For an EBM, every piece of Article 13-relevant information is directly readable from the model object: the shape function for each feature (the model’s representation of that variable’s effect), the selected interaction pairs (explicitly stored as 2-D lookup tables), performance metrics computed from the same object, and monotonicity constraints as metadata. The transparency report writes itself. The compliance gap between EBM and CatBoost+SHAP under EU AI Act is structural, not a matter of documentation effort.

The Act’s obligations apply from August 2026 for most high-risk applications. Pricing teams building new models now should be building for that deadline.


Getting started

Install:

pip install insurance-gam

The insurance_gam.ebm subpackage wraps InterpretML’s ExplainableBoostingRegressor with actuarial conventions: exposure as a log offset, Polars DataFrame support, relativities extraction, GLM comparison, and monotonicity enforcement.
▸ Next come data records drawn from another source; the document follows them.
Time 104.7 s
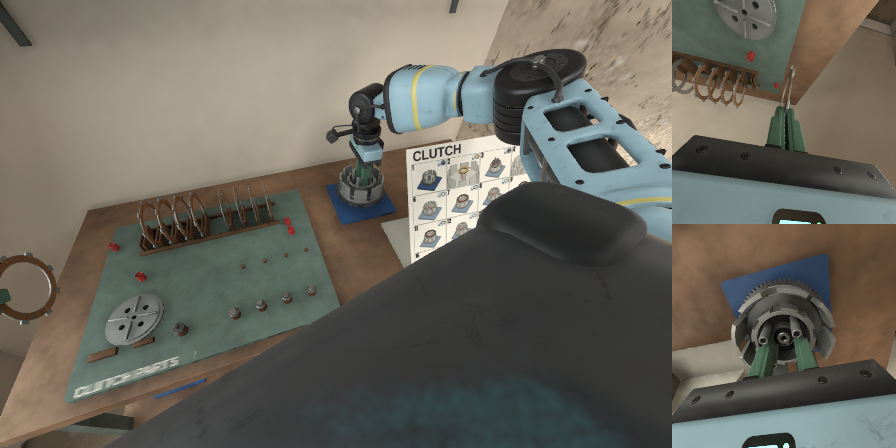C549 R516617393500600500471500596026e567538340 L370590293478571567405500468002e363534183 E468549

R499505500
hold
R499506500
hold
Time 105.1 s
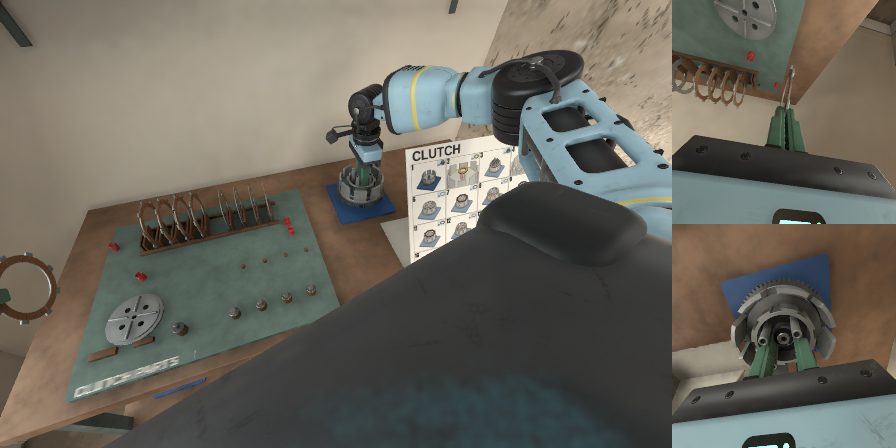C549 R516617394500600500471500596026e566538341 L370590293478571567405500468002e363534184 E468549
The insurance_gam.ebm._comparison.GLMComparison class runs a direct deviance comparison between the EBM and a Poisson GLM on the same data, which is useful for internal model governance sign-off.

For the full benchmark workflow — including the FAST interaction pair analysis and the A/E diagnostics that Krupová et al. use — see the insurance-gam documentation and the freMTPL2 example notebook.


Krupová, Rachdi, Guibert (2025) “Explainable Boosting Machine for Predicting Claim Severity and Frequency in Car Insurance”, arXiv:2503.21321, HAL hal-05007738. Lou, Caruana, Gehrke, Hooker (2013) “Accurate Intelligible Models with Pairwise Interactions”, KDD 2013.